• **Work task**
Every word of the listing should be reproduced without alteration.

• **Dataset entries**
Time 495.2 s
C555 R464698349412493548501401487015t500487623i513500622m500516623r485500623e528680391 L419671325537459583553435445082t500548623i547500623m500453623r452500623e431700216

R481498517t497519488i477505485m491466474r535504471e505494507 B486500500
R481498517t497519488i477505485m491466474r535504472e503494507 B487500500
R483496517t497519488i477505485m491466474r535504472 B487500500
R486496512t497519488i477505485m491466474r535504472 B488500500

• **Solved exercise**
Time 495.2 s
C555 R464698349412493548501401487015t500487623i513500622m500516623r485500623e528680391 L419671325537459583553435445082t500548623i547500623m500453623r452500623e431700216

R481498517t497519488i477505485m491466474r535504471e505494507 B486500500
R481498517t497519488i477505485m491466474r535504472e503494507 B487500500
R483496517t497519488i477505485m491466474r535504472 B487500500
R486496512t497519488i477505485m491466474r535504472 B488500500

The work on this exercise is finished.